Every hour spent behind the wheel represents a 20-minute loss in life expectancy because of the risk of being involved in a fatal motor vehicle accident, say researchers, who calculate that even a slight reduction in speed by the average driver could save lives.
“When drivers try to speed to get to their destination faster, they actually lose more time because the savings from faster travel are offset by the increased prospect of a crash,” said lead investigator Dr. Donald Redelmeier, a staff physician at Sunnybrook Health Sciences Centre in Toronto.
“The 20-minute penalty for each hour spent driving … is completely invisible to most drivers. But it is there lurking in the background, and at the end of the year, it adds up to about 45,000 deaths.” (About 3,000 people in Canada and almost 42,000 in the United States die in motor vehicle accidents each year.)
A study with co-author Dr. Ahmed Bayoumi recommends that easing back on the pedal even a bit could pay significant dividends over time.
“The estimates suggest that slowing down slightly by about three kilometres an hour would cost average drivers about three minutes daily in trip time, but save them about three hours annually in overall survival,” Redelmeier said.
Applied at the population level, even a three km/h speed reduction could provide a huge benefit, he stressed. In the United States, for example, the slower speed would translate into about three million fewer crashes causing property damage, one million fewer crashes causing injury and 9,000 fewer deaths each year.
“The point here is the average driver out there isn’t so far off, they are just slightly off and they are off in the direction of going slightly too fast. So it boils down to a reminder to slow down, because haste makes waste.”
The study, published in Monday’s issue of the Journal of Medical Decision Making, used a complex formula for estimating reduced life expectancy. It was based on a combination of computerized traffic modelling, U.S. national statistics covering driving on public roadways and the laws of physics.

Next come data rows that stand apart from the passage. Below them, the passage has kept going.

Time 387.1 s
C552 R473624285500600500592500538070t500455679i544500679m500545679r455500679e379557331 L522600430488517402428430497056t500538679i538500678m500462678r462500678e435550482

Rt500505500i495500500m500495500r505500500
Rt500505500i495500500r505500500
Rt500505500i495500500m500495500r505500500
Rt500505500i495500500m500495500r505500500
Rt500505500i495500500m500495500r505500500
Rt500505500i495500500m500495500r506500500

The computer models took into account average distances and the time that drivers in the United States travel daily, the number of annual crashes categorized as fatal, injurious and causing property damage, as well as the expected time losses due to crashes of varying severity.
Add to that the increasing risk of people driving — even within speed limits — with paying attention to what they’re doing.

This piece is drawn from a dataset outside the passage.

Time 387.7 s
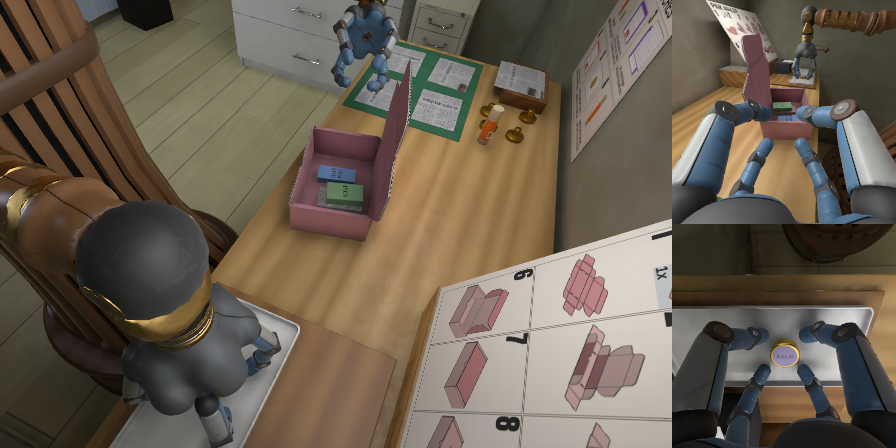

By now, nearly everyone has stories about seeing, or having near encounters with people who drive while talking on cellphones, sending text messages, or even having a two-handed lunch. Several traffic studies have shown that the personal risk while doing these things is roughly the equivalent of driving drunk.

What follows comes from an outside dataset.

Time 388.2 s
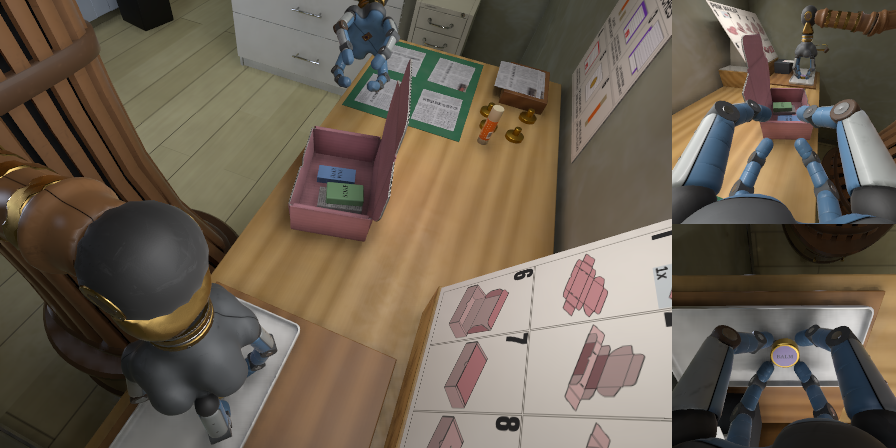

Starting Monday, drivers in Ontario will be paying a price for texting friends, picking up a cellphone to call the boss or browsing through song selections on mp3 players. The grace period on that province’s distracted driver law ended Monday, and fines up to $500 now come into effect for people ticketed under the law.
The law, which came into effect on Oct. 26, 2009, makes it illegal for drivers to talk, text, type, dial or email using hand-held devices. Calls to 911 are an exception. It is also illegal for drivers to look at display screens unrelated to driving such as laptops or DVD players.
Safety aside, one of the reasons for the law is to save money for the health system, from having to care for the fallout of car crashes that are easily preventable.
For any driver who wonders how such an estimate affects them personally, Redelmeier said the risk of a potentially deadly or injurious accident occurring exists even for the most mundane reasons for getting behind the wheel. Think of grocery shopping, a doctor’s appointment or running the kids to school.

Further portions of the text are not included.